De acordo com reportagem para Folha de São Paulo, a Sociedade Internacional de Cirurgia Plástica Estética (ISAPS, sigla em inglês), alega que, embora as próteses ainda representem 15,8% de todos os procedimentos estéticos feitos no país, houve uma diminuição no interesse (3,6% a menos, entre 2018 e 2019). No mesmo período, notou-se crescimento de 10,7% no número de retiradas de silicone – desde 2015, o aumento foi de 49,7%.
E quem lucra em manter as mulheres sempre insatisfeitas com seus corpos e aparência? De acordo com Silvia Federici, é o capitalismo neoliberal, fazendo com que as mulheres gastem seu tempo e dinheiro, tentando agradar os outros, de modo a sempre ter valor a essa sociedade (ter filhos economicamente ativos, aparentar juventude).
Prejudica-se assim o tempo dessas mulheres para fazer o que realmente lhes tocam o coração, investirem seus dinheiros no que realmente as fazem crescer como pessoa e que não tenham tempo para debates importantes ou praticarem a sororidade, colocando-as para rivalizar com outras mulheres e mostrando que existe apenas um caminho para ser feliz: o da caixinha de mãe, esposa, obediente, em busca de uma perfeição inalcançável.
Você deve estar se perguntando, “mas Mariana, vender produtos e serviços que defendam o body positive também não movimenta o consumo?”. Sim, afinal, marketing é satisfazer as necessidades e desejos de todos os parceiros de uma organização, e este evolui, conforme o Zeitgeist (espírito da época, espírito do tempo).
Cada vez mais, a Geração Z cobra das empresas uma postura mais consciente, perante a sociedade, bem como há uma pressão do mercado financeiro às corporações se enquadrarem nas políticas de ESG (Governança Ambiental, Social e Corporativa, traduzido do inglês).
De acordo com Mont (2004), historicamente, o ato de consumir sempre esteve associado à sobrevivência humana, por meio da satisfação de demandas alimentares, de moradia, proteção e de consumo, uma vez que um indivíduo não é capaz de produzir tudo aquilo do que precisa para sua sobrevivência. Portanto, cabe aos consumidores comprarem de empresas que adotem a prática do Capitalismo Consciente.
Logo, surge um movimento global denominado Capitalismo Consciente (CC), que se refere à crescente conscientização das empresas e dos líderes sobre o potencial de comércio para fazer muito mais do que ganhar dinheiro, onde a corporação encontra-se ciente do seu propósito como uma organização, enxergando a interconexão de todos os stakeholders (parceiros de negócio) e se esforçando para criar locais de trabalho infundidos com dignidade, significado e alegria (SISODIA; HENRY; ECKSCMIDT, 2018).

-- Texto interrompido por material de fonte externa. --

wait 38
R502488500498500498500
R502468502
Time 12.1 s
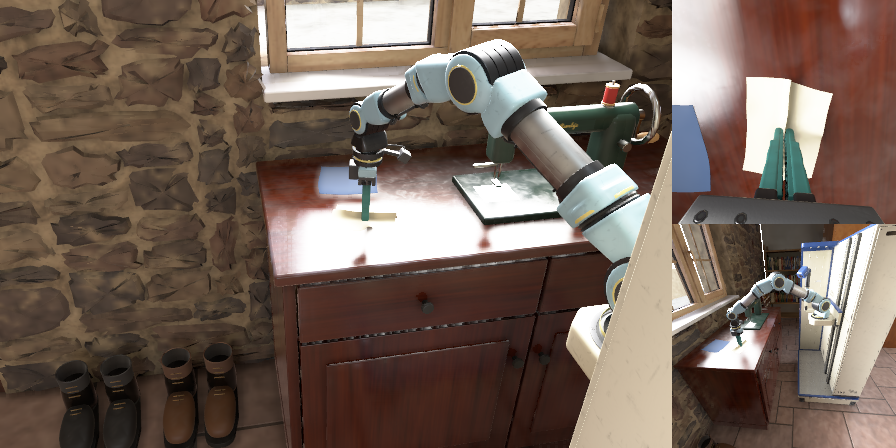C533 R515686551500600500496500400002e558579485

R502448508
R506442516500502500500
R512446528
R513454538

Os pilares do CC são: propósito evolutivo, além do lucro, criação de valor para todos os stakeholders com a integração de seus interesses, liderança servidora e cultura responsável (SISODIA; HENRY; ECKSCMIDT, 2018).
Portanto, eu prefiro comprar de empresas que me estimulem a assumir e realçar a minha beleza natural, ao invés de comprar um produto ou serviço que me force a ser quem eu não sou, ou me incentivar a me enquadrar num padrão de beleza inatingível, afinal, queremos consumir cada vez mais de empresas que contratem diversidade em seus cargos gerenciais e estratégicos, que vendam produtos e serviços que incentivem mulheres a serem livres para exercerem o que elas quiserem, deixando de objetificarem seus corpos para agradar o que a circula, passando a olhar para o que mais importa: o que está dentro, seu amor próprio.
Como diria Liniker, em sua música “Lili” (uma das que mais escutei nesse ano, por sinal): “com a sua intuição, ela cruza sua alma, pulando na água, olhando para o mundo, Lili vai, Lili vai, Lili vai sonhando, Lili vai, Lili vai, Lili vai voando, (…) quando você tomar conta do seu coração, quando você amar a sua alma, talvez você pode encontrar Lili, ela não precisa se esconder nunca mais, ela apenas quer viver”. A cantora, em sua composição, refere-se a Lili como sua “verdadeira eu”.
Por um mundo que as mulheres encontrem suas Lilis, tomem posse de sua aparência e, como diria os Novos Baianos, “joguem seus corpos no mundo”. Mais auto amor a todos nós.